Court records show that Shizuko’s defense alternated between claims of divine command and assertions she believed the potion would cause spiritual transformation, not death. Forensic psychiatrists described her as suffering from religious mania, but prosecutors pressed for the death penalty. The trial lasted three weeks. Shizuko was found guilty on all counts and sentenced to death by hanging. The sentence was carried out in March 1939.
Of the 27 adult followers listed in the sect’s ledger, 19 were eventually located by police. Most were released after questioning. A handful faced charges of child neglect or accessory to murder but were given short sentences or institutionalized. Eight adults were never found. Police speculated that some had adopted new identities or migrated to rural areas.
The case led to immediate changes in Japanese policing and civil law. Authorities strengthened regulations on new religious movements, requiring registration and monitoring of communal living groups. Child welfare laws were amended to allow more forceful intervention if a group or individual was suspected of endangering minors.
In the months after the trial, printed pamphlets and posters appeared warning against “dangerous prophetesses” and unauthorized religious sects. Several self-styled spiritual leaders were investigated or arrested. The case was cited in Diet debates over revisions to Japan’s Religious Organizations Law, increasing the government’s power to disband groups deemed subversive or dangerous.

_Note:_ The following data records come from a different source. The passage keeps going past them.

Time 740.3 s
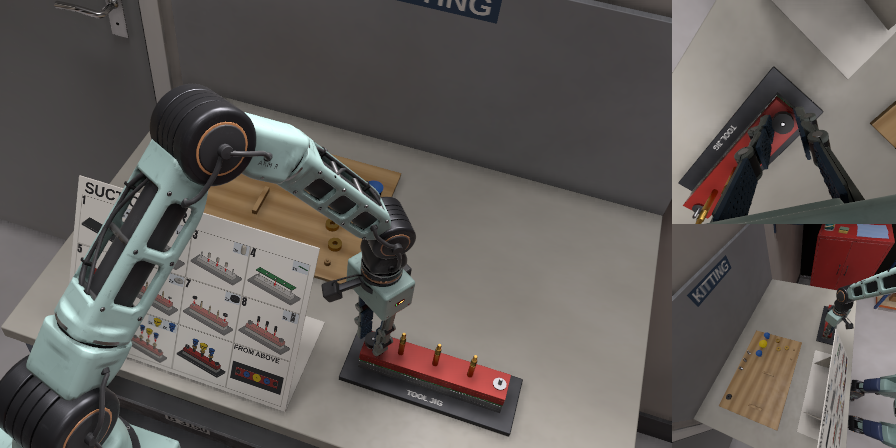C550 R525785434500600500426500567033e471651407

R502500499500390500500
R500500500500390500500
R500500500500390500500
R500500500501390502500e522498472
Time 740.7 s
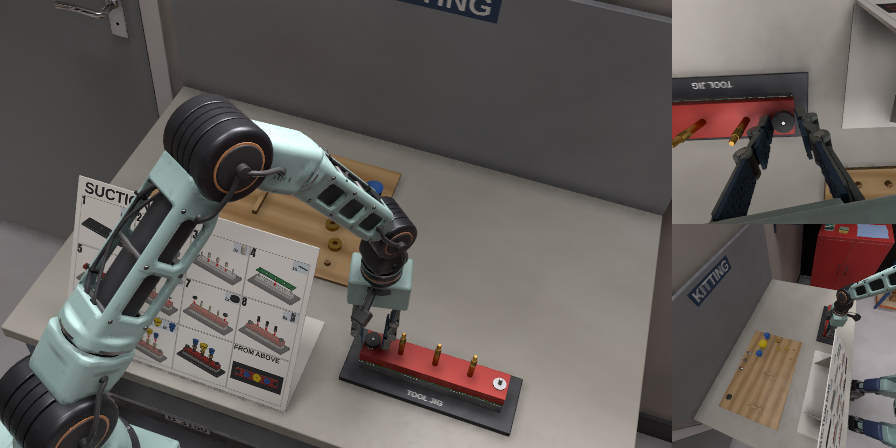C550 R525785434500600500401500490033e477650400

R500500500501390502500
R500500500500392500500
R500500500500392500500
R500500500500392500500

The police investigation introduced the practice of cross-referencing religious group membership lists with missing persons reports, a method that became standard in later years. Toxicologists involved in the case published a monograph on aconite poisoning, influencing the regulation of dangerous herbs and pharmaceutical agents.
The ritual implements removed from the Suginami compound were studied by anthropologists and displayed briefly in a police museum exhibit, then stored in archives. The site of the compound was razed, and a children’s park was built on the grounds in 1941.

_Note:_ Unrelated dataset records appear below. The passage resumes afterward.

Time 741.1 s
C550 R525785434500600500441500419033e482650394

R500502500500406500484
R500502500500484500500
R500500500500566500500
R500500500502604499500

The name Kameyama Shizuko entered urban legend. For decades, rumors persisted that she had survived her execution, or that some of her followers continued her teachings in secret mountain villages. Occasional reports of small groups practicing similar rites surfaced in rural Yamanashi and Nagano prefectures into the 1950s, but none matched the scale or horror of the Suginami deaths.

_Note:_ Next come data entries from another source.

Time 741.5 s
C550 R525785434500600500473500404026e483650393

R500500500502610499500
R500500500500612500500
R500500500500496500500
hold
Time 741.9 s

The six children killed in the compound were identified as Hirota Keiko, aged 4; Hirota Jun, aged 6; Sato Midori, aged 5; Sato Ayumu, aged 9; Yamada Eiko, aged 7; and Tanaka Ryo, aged 8. Their funerals drew hundreds of mourners. Their families petitioned for stricter oversight of religious communes and greater powers for the police to intervene in cases of suspected child endangerment.
The government’s response to the case shaped the national psyche. Fear of cult violence and skepticism toward charismatic religious leaders increased sharply. Teachers and social workers received new training to identify signs of radicalization in families and children.
The Kameyama Kōmyō Kyō ledger, recovered from the compound, listed the dates and full names of 45 individuals, providing one of the earliest comprehensive records of a closed Japanese religious commune. It became an important source for later sociological research into fringe religious groups in the interwar period.
The Tokyo Metropolitan Police’s casefile on the Suginami deaths filled over 2,800 pages, including photographs, statements, forensic reports, and correspondence with local officials. It remains one of the most detailed early criminal investigations into a cult-related crime in Japan.
In her final written statement, Kameyama Shizuko wrote: “The sun rises, the lotus blooms, the pure return home.”